Conclusion: CPU is the current bottleneck (mostly Ghoul2 bone transforms)


Entity model instancing path

tags[beta]

Current state

  • Entites are interated and surfaces are added using addDrawSurf.
  • Drawsurfs are processed later, including world surfaces and follow the stage iterator path generating GPU drawcalls.

The idea

  • Route MD3 and Ghoul2 entitiy models through a new instancing path during the per-view constants iteration, where entity data (light, matrix, bone info) are collected into uniforms, which are now SSBOs.
  • Groups are formed based on entity/model variations such as VBO, shader, fog index, and surface type + some more variations. These are further divided into subgroups based on firstIndex and indexCount to support indirect drawing.
  • When entities share similar model/shader configurations, an instance is added to the appropriate subgroup.
  • Each instance contains a MVP matrix and uniform (now SSBO), indices for the entity, draw, and bone info.
  • Per view, a single addDrawSurf call is issued.

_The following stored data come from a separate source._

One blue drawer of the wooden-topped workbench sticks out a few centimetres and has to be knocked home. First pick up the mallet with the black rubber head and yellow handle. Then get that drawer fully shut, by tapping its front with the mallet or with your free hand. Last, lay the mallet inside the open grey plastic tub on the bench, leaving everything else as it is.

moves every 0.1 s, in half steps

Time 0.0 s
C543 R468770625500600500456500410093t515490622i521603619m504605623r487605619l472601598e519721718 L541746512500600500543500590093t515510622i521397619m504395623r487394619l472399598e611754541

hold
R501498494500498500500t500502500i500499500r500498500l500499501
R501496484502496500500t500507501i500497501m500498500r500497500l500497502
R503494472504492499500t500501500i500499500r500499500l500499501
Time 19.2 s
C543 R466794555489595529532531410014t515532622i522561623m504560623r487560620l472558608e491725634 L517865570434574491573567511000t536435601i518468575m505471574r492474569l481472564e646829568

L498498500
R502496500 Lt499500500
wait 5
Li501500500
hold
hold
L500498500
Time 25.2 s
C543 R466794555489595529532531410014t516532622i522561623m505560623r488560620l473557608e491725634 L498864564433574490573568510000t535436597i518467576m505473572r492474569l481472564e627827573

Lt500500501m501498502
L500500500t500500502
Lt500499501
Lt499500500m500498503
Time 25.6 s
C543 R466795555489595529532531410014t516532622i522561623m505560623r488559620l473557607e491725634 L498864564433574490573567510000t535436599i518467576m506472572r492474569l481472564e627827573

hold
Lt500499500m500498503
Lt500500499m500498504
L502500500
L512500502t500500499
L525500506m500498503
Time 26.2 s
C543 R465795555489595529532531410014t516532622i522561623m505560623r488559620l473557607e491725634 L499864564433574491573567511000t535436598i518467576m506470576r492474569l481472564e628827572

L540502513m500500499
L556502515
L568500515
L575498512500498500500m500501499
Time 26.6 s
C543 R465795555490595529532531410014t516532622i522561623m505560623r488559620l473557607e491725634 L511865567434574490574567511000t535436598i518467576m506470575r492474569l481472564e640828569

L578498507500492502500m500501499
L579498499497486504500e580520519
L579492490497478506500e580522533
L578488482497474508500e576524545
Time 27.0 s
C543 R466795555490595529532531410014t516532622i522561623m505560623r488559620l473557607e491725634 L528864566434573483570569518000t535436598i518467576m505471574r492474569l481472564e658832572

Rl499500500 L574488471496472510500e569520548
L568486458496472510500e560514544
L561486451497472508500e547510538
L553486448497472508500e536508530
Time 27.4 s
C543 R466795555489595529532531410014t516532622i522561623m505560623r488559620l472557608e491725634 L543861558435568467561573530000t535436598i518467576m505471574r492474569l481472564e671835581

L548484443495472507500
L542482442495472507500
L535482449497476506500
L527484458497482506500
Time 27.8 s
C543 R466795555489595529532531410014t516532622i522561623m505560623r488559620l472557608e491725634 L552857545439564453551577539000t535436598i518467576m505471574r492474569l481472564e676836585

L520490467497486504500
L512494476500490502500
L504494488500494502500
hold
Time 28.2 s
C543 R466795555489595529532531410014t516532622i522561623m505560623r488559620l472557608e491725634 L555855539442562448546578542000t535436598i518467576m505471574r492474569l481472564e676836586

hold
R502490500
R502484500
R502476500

Applying shader sorting, then iteratates over the groups/sub-groups and uploads instance data to a dynamic instance VBO and issues draw calls — either a single indexed draw, or an indirect draw when multiple subgroups are present.

Pros:

  • Reduces draw calls for shared models (e.g., trees, enemies)
  • Slight FPS boost in cases with many identical entities

Cons:

  • Adds CPU overhead for scenes with many unique models
  • Performance regression in dynamic scenes with diverse models
  • Potential for sorting issues (even though sorting by shader is preserved)
  • Introduces complexity — old path uses uniforms; new path uses SSBOs

Conclusion:

  • I like that all model data is now generated at the start of the view, separating model logic from other surfaces — helpful for future ideas.
  • ✅ ~100 FPS gain on test scenes with 100 identical Kyle models.
  • ❌ ~250 FPS loss on complex, dynamic multiplayer scenes.

As an experiment, I’m pleased with the result. For real-world use, a prepass could determine which entities benefit from instancing, while others fall back to the classic path.

However, maintaining both code paths adds complexity.

Overall, an interesting and promising experiment.